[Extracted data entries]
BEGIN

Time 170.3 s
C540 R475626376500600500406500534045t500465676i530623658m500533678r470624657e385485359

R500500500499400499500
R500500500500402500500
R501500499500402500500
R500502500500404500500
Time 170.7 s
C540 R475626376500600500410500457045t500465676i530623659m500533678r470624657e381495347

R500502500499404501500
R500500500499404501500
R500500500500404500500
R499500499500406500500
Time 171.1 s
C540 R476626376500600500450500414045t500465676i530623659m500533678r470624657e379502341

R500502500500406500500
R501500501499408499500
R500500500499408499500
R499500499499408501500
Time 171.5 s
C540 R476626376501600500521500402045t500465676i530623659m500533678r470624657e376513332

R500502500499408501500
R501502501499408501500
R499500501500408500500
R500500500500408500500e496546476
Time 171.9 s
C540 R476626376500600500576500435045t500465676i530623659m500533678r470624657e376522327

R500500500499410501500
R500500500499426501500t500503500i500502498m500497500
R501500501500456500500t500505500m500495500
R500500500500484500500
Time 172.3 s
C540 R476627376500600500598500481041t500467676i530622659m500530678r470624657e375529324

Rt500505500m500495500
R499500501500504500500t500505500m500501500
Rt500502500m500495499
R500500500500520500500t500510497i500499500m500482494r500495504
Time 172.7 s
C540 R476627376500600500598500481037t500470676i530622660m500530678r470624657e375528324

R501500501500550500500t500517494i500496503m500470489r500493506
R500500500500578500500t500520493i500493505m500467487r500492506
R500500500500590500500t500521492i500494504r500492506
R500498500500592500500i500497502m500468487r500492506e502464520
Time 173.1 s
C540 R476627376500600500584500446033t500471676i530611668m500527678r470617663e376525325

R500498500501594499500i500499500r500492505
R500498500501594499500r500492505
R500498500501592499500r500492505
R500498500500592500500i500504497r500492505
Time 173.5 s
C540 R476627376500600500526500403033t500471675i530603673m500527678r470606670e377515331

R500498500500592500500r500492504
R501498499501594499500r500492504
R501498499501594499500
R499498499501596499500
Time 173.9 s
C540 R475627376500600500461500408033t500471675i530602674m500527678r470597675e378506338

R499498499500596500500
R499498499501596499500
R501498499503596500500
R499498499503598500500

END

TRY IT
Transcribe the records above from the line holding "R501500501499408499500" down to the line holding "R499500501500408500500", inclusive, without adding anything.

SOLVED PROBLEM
R501500501499408499500
R500500500499408499500
R499500499499408501500
Time 171.5 s
C540 R476626376501600500521500402045t500465676i530623659m500533678r470624657e376513332

R500502500499408501500
R501502501499408501500
R499500501500408500500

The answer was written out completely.